The Israel Innovation Authority is inviting Israeli companies along with academic nano-institutes to submit proposals to receive support for industrial cooperation with parallel German entities in the field of nanotechnology.
Head of the Israel Innovation Authority and Chief Scientist Avi Hasson: “The impressive achievements of nanotechnology in research and industry are a source of pride for us globally – these achievements reflect the state’s focus on this sector and the support it grants.”
Ilan Peled, Manager of Technological Infrastructure Arena in the Innovation Authority: “Our jumping off point, as the most advanced innovation agency in the world and as a senior partner in the effort to advance nanotechnology in Israel, was to make a significant contribution on the academic/research level and on the industrial/trade level, on several levels: creating academic excellence at the forefront of the technology, developing research capabilities and achievements, and combining resources and recruiting funding to establish research infrastructure and to train personnel for this sector.”
The program will support joint projects in the nanotechnology sector in Israel (business/industrial company + nano research center), cooperating with similar teams (company + research center) in Germany. The overall budget for the Israeli and German entities stands at €30 million for three years.
Nanotechnology (‘nanotech’) is seen by many as the tech field of the future. If the last decade focused mainly on research, the next decade will focus on implementation – and like the revolutions in cyber, apps, robotics and many other fields – the countries of the world are competing to build the ecosystem that will draw the leading companies in world to them. We are expecting to see more and more nanotechnology developments quite soon in new products and in existing products, which will change and improve these products immeasurably.
Israel, which understood the huge potential of this technology over a decade ago, has become one of the world’s leaders in the field of nano research. Over the last decade, the country has focused on creating a robust research foundation that can support a large industry. The Innovation Authority has supported the establishment and development of six academic research institutes among the world’s most advanced, and has invested in equipment and the highest quality personnel. Against this backdrop, according to the Authority’s estimates, about 200 new startups were established over the last decade in the field. Many are deep in the stages of development, with the State of Israel also encouraging the application of nanotechnology to traditional industry – in order to significantly strengthen these fields and keep them rooted in the country.
Nanotechnology is already taking a significant part of all aspects of life – from the undergarments we wear, the food we eat to medical equipment and medications.
Nanotechnology is a multidisciplinary field that improves existing technologies in a range of fields – energy, medicine, environment, commerce, electricity, textile and more. Until now, we have manufactured products according to the laws of physics – iron is strong and heavy and glass is transparent and fragile.

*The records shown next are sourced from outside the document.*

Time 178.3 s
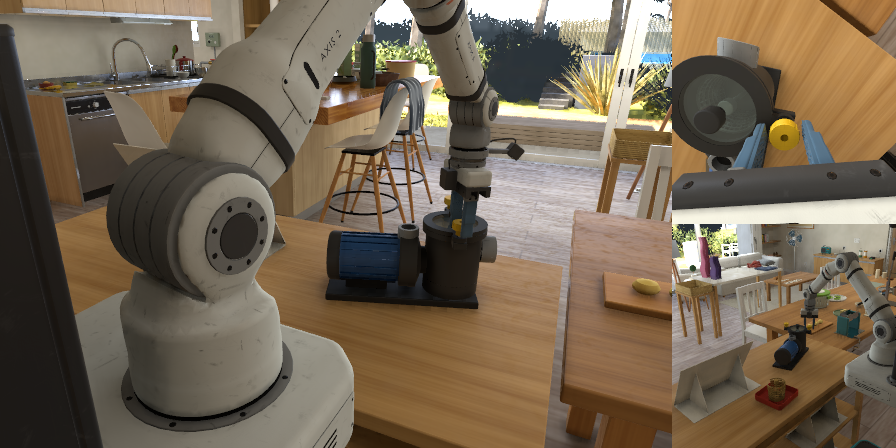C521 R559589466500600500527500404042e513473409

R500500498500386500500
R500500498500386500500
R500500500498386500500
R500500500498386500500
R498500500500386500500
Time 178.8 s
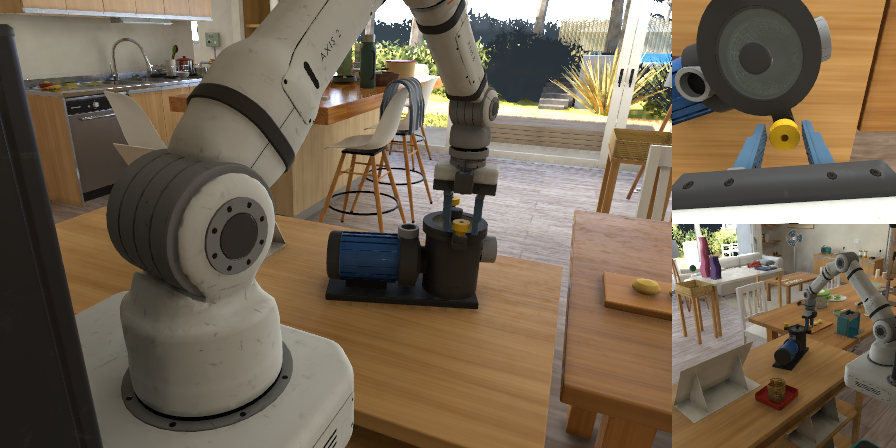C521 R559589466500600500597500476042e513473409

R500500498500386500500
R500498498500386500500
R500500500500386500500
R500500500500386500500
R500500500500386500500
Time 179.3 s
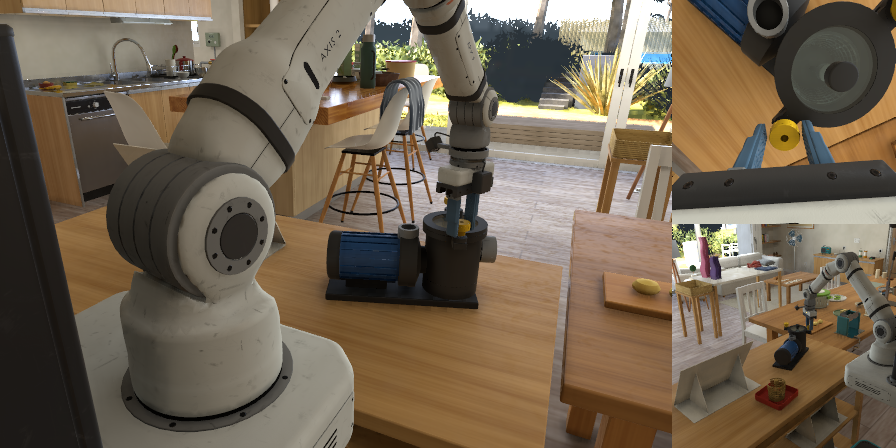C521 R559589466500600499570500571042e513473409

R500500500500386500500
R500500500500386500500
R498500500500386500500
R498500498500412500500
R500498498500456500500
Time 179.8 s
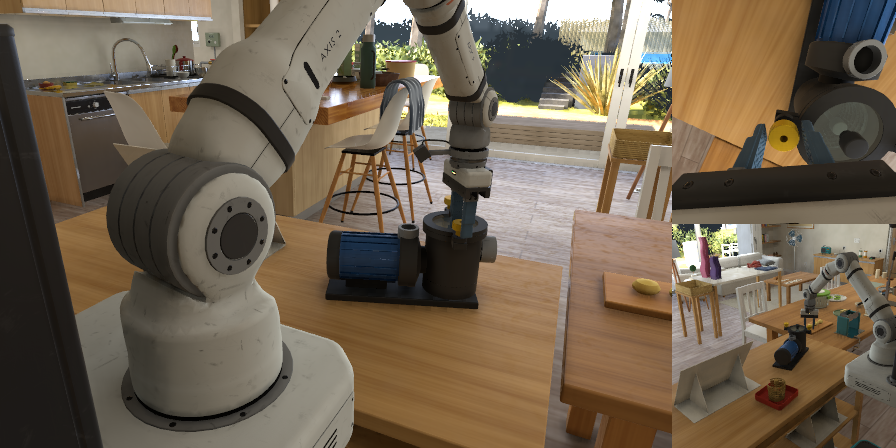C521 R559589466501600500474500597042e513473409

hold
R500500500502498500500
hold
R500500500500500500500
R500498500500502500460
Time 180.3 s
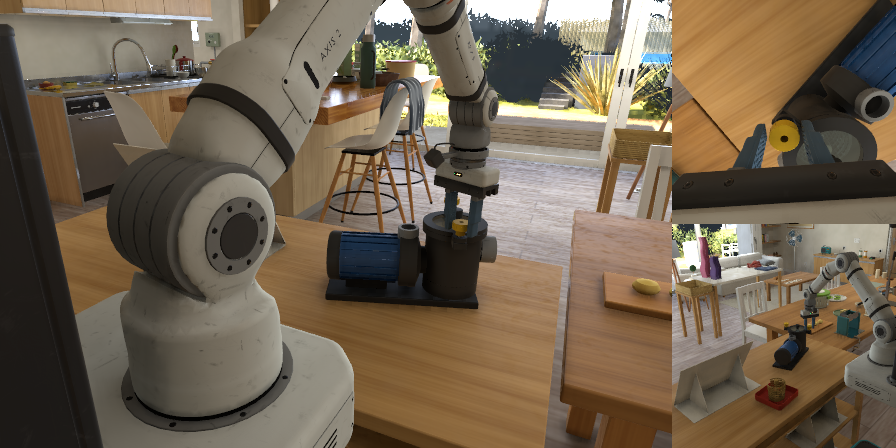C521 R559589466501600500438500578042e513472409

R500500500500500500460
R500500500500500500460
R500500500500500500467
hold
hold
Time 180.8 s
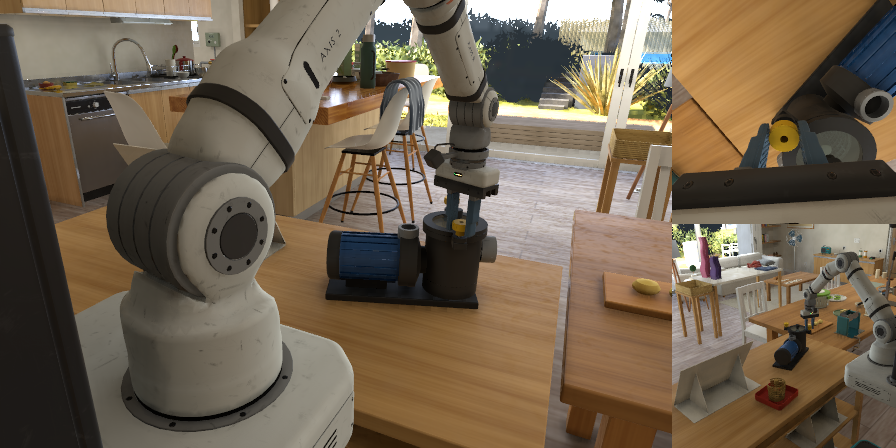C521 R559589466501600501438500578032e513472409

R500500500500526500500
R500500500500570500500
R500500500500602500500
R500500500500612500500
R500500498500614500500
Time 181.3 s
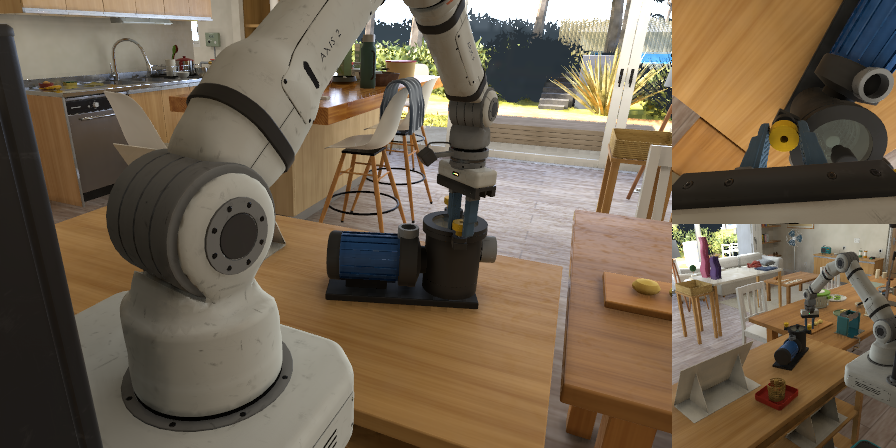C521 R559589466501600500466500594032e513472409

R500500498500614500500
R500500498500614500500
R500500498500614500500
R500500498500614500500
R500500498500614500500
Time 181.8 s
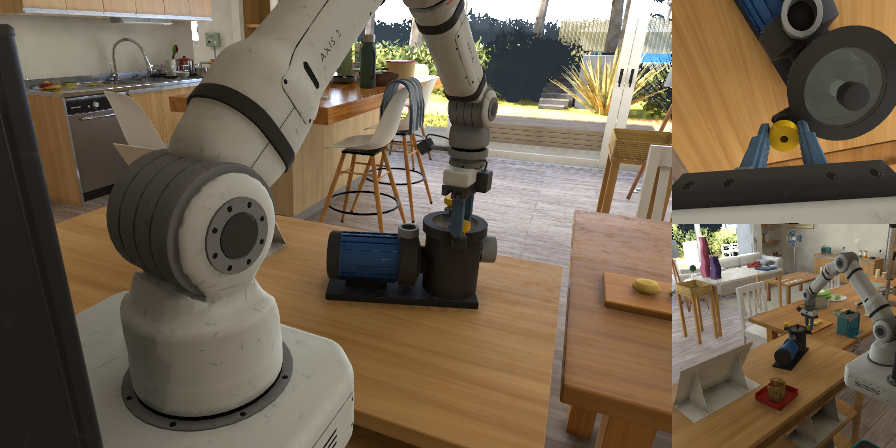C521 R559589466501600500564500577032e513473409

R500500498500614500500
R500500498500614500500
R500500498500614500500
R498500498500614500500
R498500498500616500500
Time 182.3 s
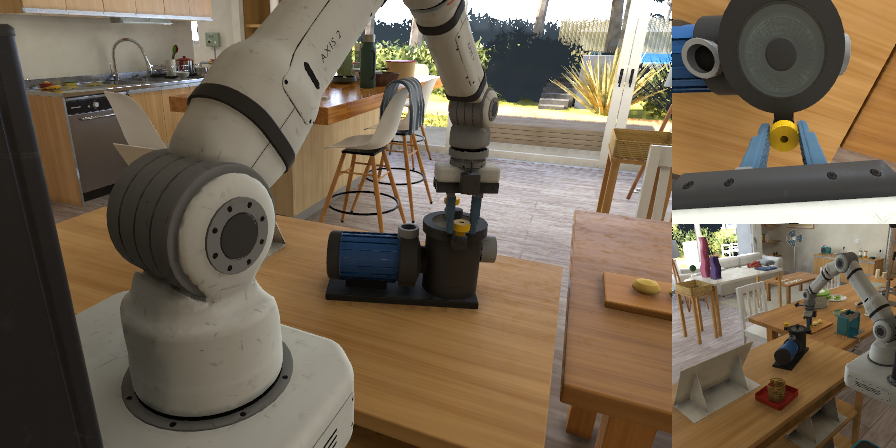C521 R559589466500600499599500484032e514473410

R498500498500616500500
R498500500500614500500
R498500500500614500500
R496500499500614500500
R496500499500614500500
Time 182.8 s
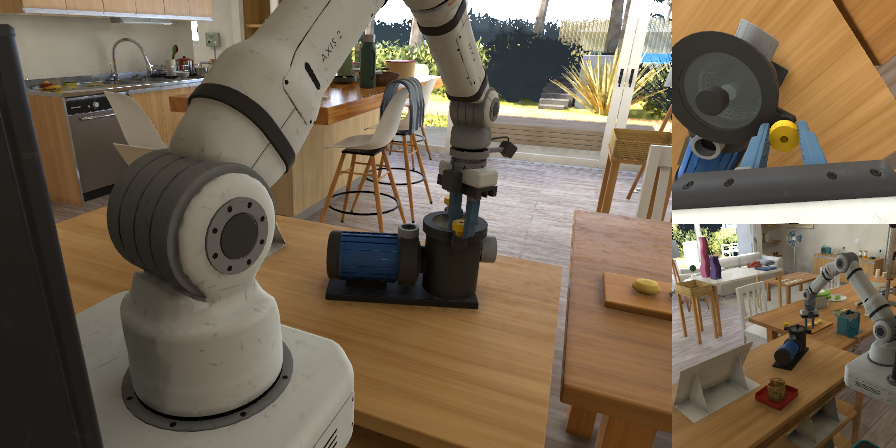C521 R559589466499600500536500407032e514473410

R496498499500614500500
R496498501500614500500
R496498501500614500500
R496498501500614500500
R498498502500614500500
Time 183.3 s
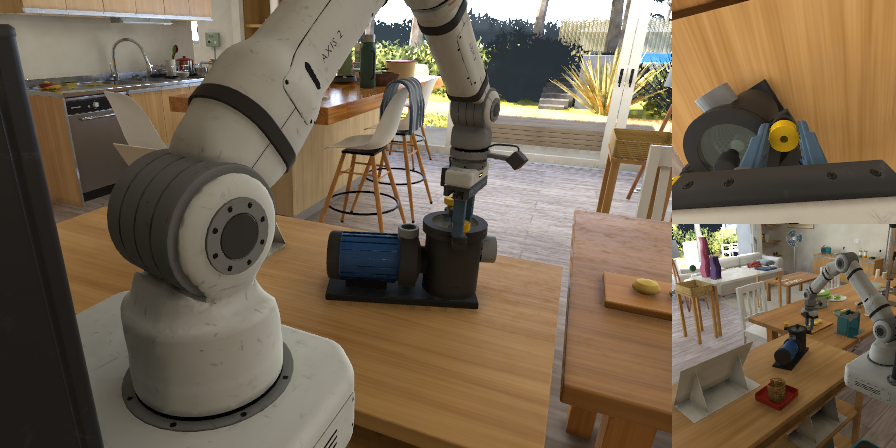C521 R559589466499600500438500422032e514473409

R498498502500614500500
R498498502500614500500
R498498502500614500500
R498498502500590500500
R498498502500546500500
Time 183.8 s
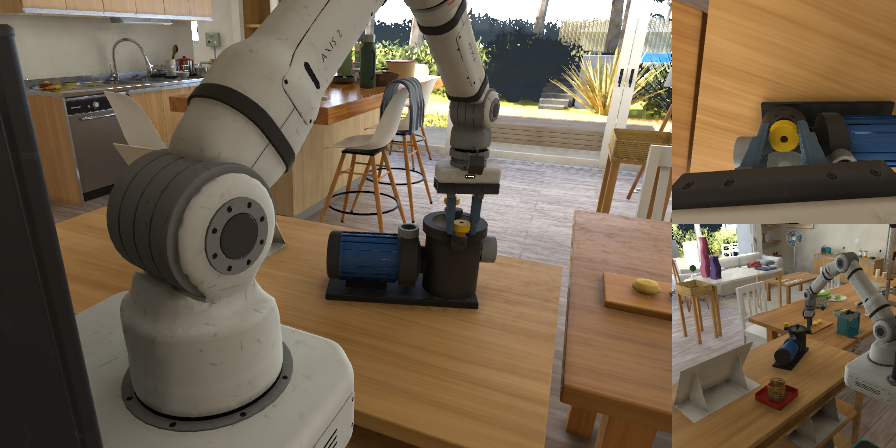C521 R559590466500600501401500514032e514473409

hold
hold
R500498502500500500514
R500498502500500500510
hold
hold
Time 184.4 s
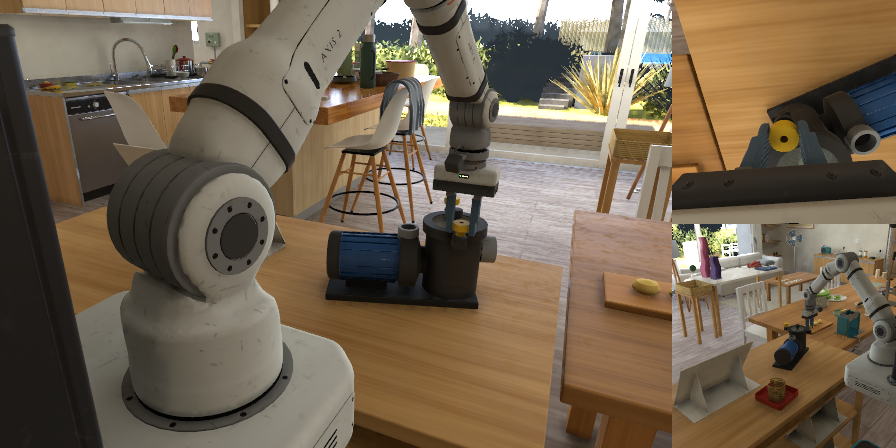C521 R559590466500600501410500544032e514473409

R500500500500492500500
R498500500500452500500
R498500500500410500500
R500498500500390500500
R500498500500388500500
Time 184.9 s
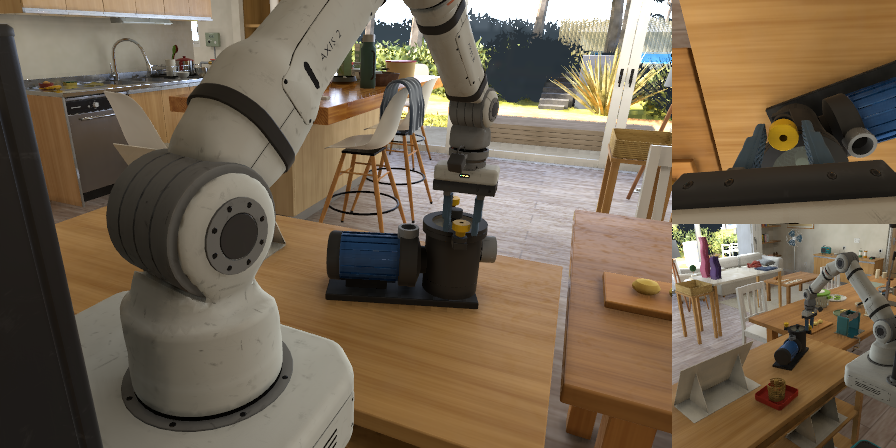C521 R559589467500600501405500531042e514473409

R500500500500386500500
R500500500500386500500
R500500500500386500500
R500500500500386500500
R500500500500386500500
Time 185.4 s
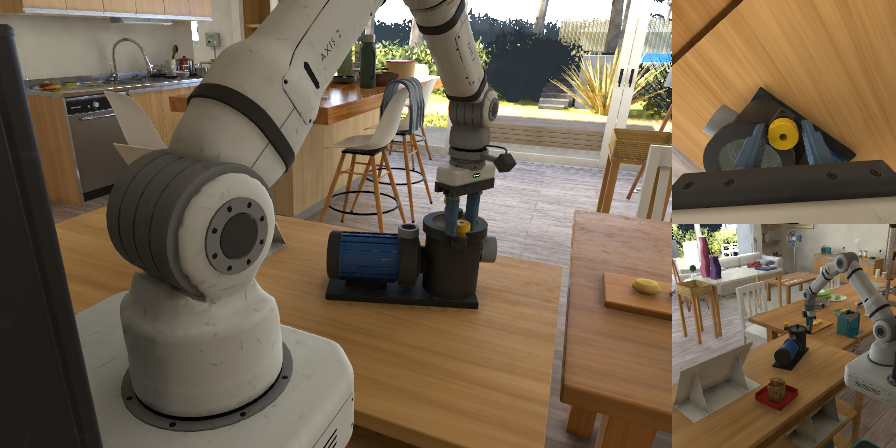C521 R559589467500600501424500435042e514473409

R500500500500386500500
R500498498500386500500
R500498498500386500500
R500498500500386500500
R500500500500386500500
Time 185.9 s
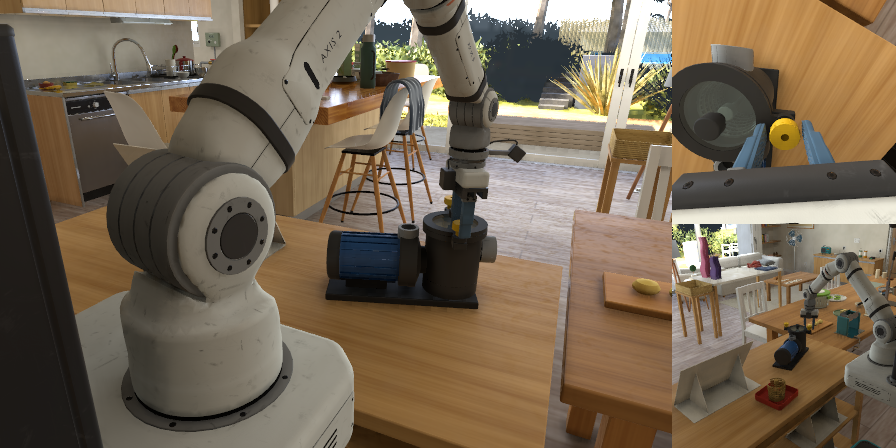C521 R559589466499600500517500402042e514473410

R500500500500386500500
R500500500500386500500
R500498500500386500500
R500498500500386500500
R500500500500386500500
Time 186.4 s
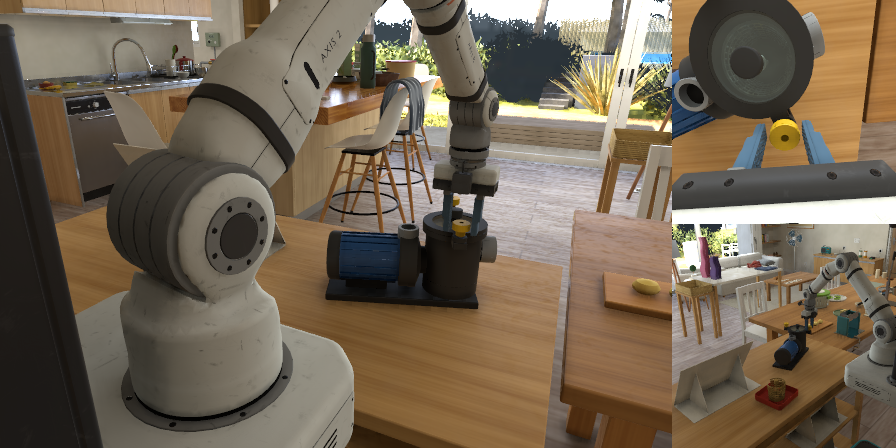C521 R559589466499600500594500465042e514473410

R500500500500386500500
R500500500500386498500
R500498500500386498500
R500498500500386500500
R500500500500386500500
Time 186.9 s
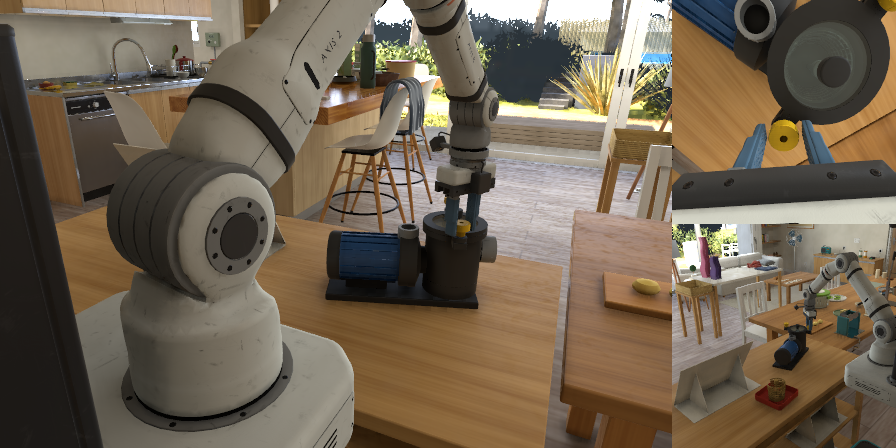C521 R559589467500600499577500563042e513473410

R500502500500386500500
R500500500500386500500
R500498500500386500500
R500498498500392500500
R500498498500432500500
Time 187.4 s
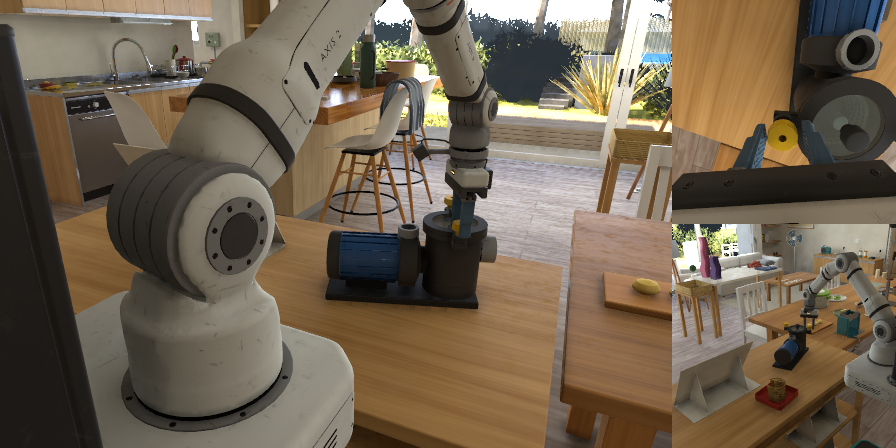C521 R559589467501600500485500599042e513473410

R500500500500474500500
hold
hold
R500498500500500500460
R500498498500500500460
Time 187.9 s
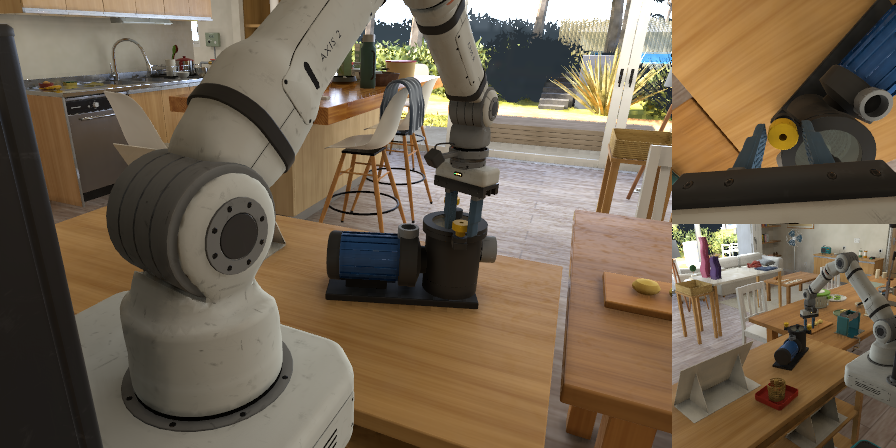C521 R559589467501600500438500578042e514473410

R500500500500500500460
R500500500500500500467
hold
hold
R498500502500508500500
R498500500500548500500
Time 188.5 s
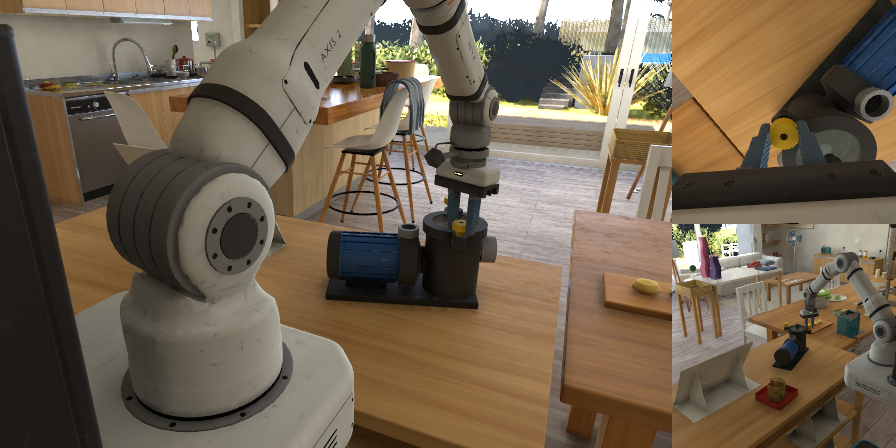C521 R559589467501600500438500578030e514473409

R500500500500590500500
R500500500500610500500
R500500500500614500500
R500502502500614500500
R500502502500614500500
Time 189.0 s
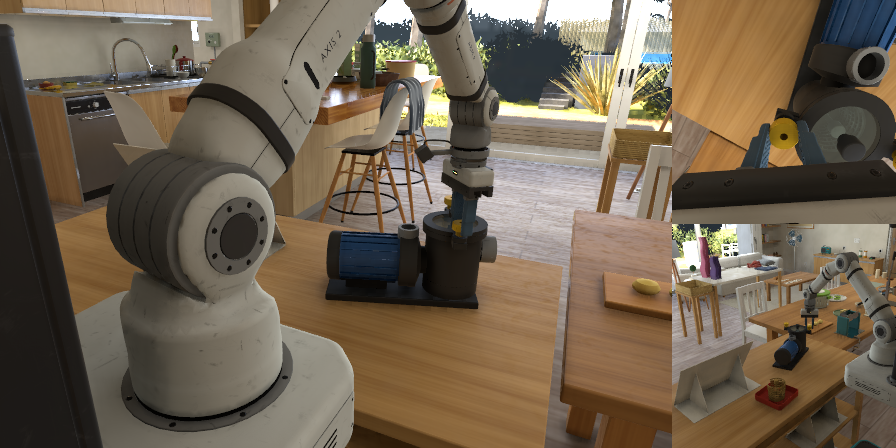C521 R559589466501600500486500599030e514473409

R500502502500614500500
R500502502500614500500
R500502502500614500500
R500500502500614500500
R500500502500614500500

But the field of nano deals on such small scales that the “old” laws of physics no longer apply. The rules are changing – nanotechnology will, for example, make glass five times stronger than iron, and iron six times lighter than the iron we know today. This is going to be an enormous revolution and will enrich industries around the world by billions of dollars.
The possibilities for industrial applications in this field are broad. For example, heavy ceramic body armor, thanks to nanotechnology, can be stronger than steel and six times lighter than the military armor we know today. In addition, the armor will be able to absorb strong blows, a rifle bullet for example, and disperse the energy across the entire surface of the material, which will prevent the bullet from penetrating the armor.
Another example from the textile industry can already be seen on the shelves of clothing stores in the U.S. but also in Israel. Anti-bacterial clothing, for example – nano-based fabrics with silver particles that kill bacteria absorbed in the cloth –prevent infections, odors, rashes etc. – a development the undergarment industry has been waiting for. We can only imagine what this technology may bring to other products – like diapers, or surgeons’ scrubs. Other examples we can already see on the market include Vulcan car batteries, that last twice as long as they used to thanks to nanotechnology, extra strong glass, like “glass iron,” that is being used in some smart phones, drapes or windows that can grow brighter or darker according to the level of sunlight, food products with an extended shelf-life of 2 or 3 times via the use of plastic and paper packaging with nanotechnology anti oxidation and anti-bacterial materials – something that may save billions of dollars all over the world.